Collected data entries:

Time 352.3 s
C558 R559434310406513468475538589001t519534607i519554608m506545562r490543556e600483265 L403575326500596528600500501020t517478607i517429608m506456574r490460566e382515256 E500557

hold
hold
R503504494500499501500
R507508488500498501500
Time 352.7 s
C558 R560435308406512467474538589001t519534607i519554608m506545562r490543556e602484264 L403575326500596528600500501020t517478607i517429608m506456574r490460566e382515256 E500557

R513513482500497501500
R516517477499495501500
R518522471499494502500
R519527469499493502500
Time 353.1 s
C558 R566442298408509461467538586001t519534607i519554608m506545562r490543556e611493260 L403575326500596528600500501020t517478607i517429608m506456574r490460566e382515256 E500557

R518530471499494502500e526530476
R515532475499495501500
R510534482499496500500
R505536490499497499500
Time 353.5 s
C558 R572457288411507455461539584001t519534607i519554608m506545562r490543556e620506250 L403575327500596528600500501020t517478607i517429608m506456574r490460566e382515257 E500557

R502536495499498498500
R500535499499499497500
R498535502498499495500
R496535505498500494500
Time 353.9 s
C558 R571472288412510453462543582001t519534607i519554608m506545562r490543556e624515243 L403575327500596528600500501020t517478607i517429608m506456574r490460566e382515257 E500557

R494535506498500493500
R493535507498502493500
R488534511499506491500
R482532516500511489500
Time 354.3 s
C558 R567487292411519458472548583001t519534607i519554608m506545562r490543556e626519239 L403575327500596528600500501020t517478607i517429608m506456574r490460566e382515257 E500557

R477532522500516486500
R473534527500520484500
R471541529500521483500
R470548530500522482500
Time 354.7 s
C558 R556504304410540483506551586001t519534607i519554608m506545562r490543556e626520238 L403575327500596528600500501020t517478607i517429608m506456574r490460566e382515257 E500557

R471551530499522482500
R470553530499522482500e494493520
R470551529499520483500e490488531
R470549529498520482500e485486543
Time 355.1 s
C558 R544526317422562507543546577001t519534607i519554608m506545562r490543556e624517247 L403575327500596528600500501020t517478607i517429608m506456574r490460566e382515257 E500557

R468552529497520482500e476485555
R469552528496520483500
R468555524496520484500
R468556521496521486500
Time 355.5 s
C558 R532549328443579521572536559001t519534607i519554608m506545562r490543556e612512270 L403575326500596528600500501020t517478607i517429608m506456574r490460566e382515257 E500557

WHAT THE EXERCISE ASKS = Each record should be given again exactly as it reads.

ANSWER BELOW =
Time 352.3 s
C558 R559434310406513468475538589001t519534607i519554608m506545562r490543556e600483265 L403575326500596528600500501020t517478607i517429608m506456574r490460566e382515256 E500557

hold
hold
R503504494500499501500
R507508488500498501500
Time 352.7 s
C558 R560435308406512467474538589001t519534607i519554608m506545562r490543556e602484264 L403575326500596528600500501020t517478607i517429608m506456574r490460566e382515256 E500557

R513513482500497501500
R516517477499495501500
R518522471499494502500
R519527469499493502500
Time 353.1 s
C558 R566442298408509461467538586001t519534607i519554608m506545562r490543556e611493260 L403575326500596528600500501020t517478607i517429608m506456574r490460566e382515256 E500557

R518530471499494502500e526530476
R515532475499495501500
R510534482499496500500
R505536490499497499500
Time 353.5 s
C558 R572457288411507455461539584001t519534607i519554608m506545562r490543556e620506250 L403575327500596528600500501020t517478607i517429608m506456574r490460566e382515257 E500557

R502536495499498498500
R500535499499499497500
R498535502498499495500
R496535505498500494500
Time 353.9 s
C558 R571472288412510453462543582001t519534607i519554608m506545562r490543556e624515243 L403575327500596528600500501020t517478607i517429608m506456574r490460566e382515257 E500557

R494535506498500493500
R493535507498502493500
R488534511499506491500
R482532516500511489500
Time 354.3 s
C558 R567487292411519458472548583001t519534607i519554608m506545562r490543556e626519239 L403575327500596528600500501020t517478607i517429608m506456574r490460566e382515257 E500557

R477532522500516486500
R473534527500520484500
R471541529500521483500
R470548530500522482500
Time 354.7 s
C558 R556504304410540483506551586001t519534607i519554608m506545562r490543556e626520238 L403575327500596528600500501020t517478607i517429608m506456574r490460566e382515257 E500557

R471551530499522482500
R470553530499522482500e494493520
R470551529499520483500e490488531
R470549529498520482500e485486543
Time 355.1 s
C558 R544526317422562507543546577001t519534607i519554608m506545562r490543556e624517247 L403575327500596528600500501020t517478607i517429608m506456574r490460566e382515257 E500557

R468552529497520482500e476485555
R469552528496520483500
R468555524496520484500
R468556521496521486500
Time 355.5 s
C558 R532549328443579521572536559001t519534607i519554608m506545562r490543556e612512270 L403575326500596528600500501020t517478607i517429608m506456574r490460566e382515257 E500557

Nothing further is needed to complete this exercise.